Hintergrund zu Abschiebungen nach Afghanistan
Vorangegangen war der ersten Sammelabschiebung am 14.12.2016, mit der 34 Menschen abgeschoben wurden, die Aufnahme von Verhandlungen de Maizières mit der afghanischen Regierung im Februar 2016, die im Oktober in einem bilateralen Rückführungsabkommen mündeten. Ebenfalls im Oktober 2016 kam es auch zu einem Rückführungsabkommen zwischen der EU und Afghanistan. Bereits im März 2016 lagen hierzu passend geheime Pläne der EU zur Abschiebung von 80.0000 Afghanen vor. Zeitgleich zu diesen europäischen Plänen wurde hierzulande nach Recherchen der ZEIT seitens des Innenministeriums Druck auf das ihm unterstellte Bundesamt für Migration und Flüchtlinge ausgeübt, die Schutzquote nach unten zu drücken. Lag diese noch im Jahr 2015 bei 78 %, sank sie in Folge des Drucks seitens des Dienstherrn des Bundesamtes im ersten Halbjahr 2016 auf 52,9 %. Dies, obwohl – wie dem Bundesinnenministerium sehr wohl bekannt war – zur gleichen Zeit die höchste Zahl ziviler Opfer seit 2009 gemeldet worden war.

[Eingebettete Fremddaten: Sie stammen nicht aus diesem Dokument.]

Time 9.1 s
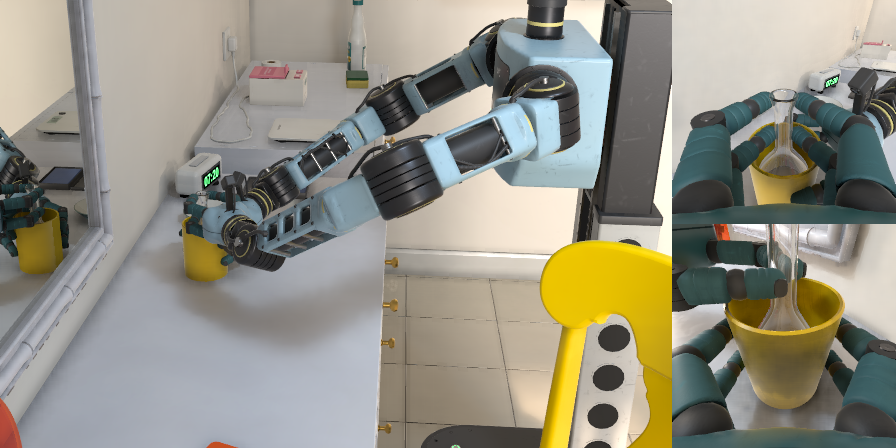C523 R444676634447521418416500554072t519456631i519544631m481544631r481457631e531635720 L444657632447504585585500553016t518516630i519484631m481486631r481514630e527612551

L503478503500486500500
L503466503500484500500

Immer wieder wurde von der Bundesregierung behauptet, es gebe anderweitig inländischen Schutz in Großstädten. Ein aktueller Bericht des UNHCR aus Dezember 2019 kommt zum Ergebnis, dass die afghanische Hauptstadt nicht als sicher betrachtet werden kann: Aufgrund der Sicherheits- und Menschenrechtslage sowie der dramatischen humanitären Situation stelle Kabul laut UNHCR keine sogenannte »inländische Fluchtalternative« dar. Genau darauf verweist das BAMF aber immer wieder in seinen Ablehnungsbescheiden, und genau dort landen die Charterflüge.

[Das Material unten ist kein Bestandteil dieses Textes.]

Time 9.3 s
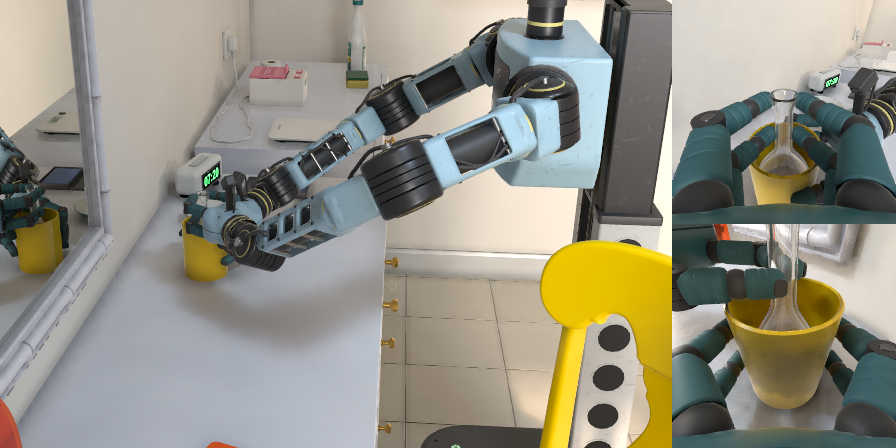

Seither wurden regelmäßig Sammelabschiebungen in das seit Jahrzehnten von Krieg und Bürgerkrieg gezeichnete Land vorgenommen. Insgesamt sind seit Dezember 2016 bis einschließlich März dieses Jahres 907 Afghanen mittels Sammelabschiebeflügen nach Afghanistan abgeschoben worden. Die Schutzquote für die Anerkennung afghanischer Schutzsuchender sank seit 2016 parallel dazu kontinuierlich weiter und liegt derzeit (1. Halbjahr 2020) bei nur noch 40,6 %. Erst kürzlich wurde bekannt, wie viele rechtswidrige Ablehnungen Afghan*innen in Asylverfahren erhalten. Auf eine parlamentarische Anfrage der Linken teilte die Bundesregierung mit, dass Verwaltungsgerichte in den ersten neun Monaten dieses Jahres 5.644 ablehnende Entscheidungen des Bundesamtes für Migration und Flüchtlinge aufgehoben haben und den Betroffenen Schutz gewährt haben. 59 % der gerichtlich überprüften BAMF-Bescheide erwiesen sich damit als rechtswidrig.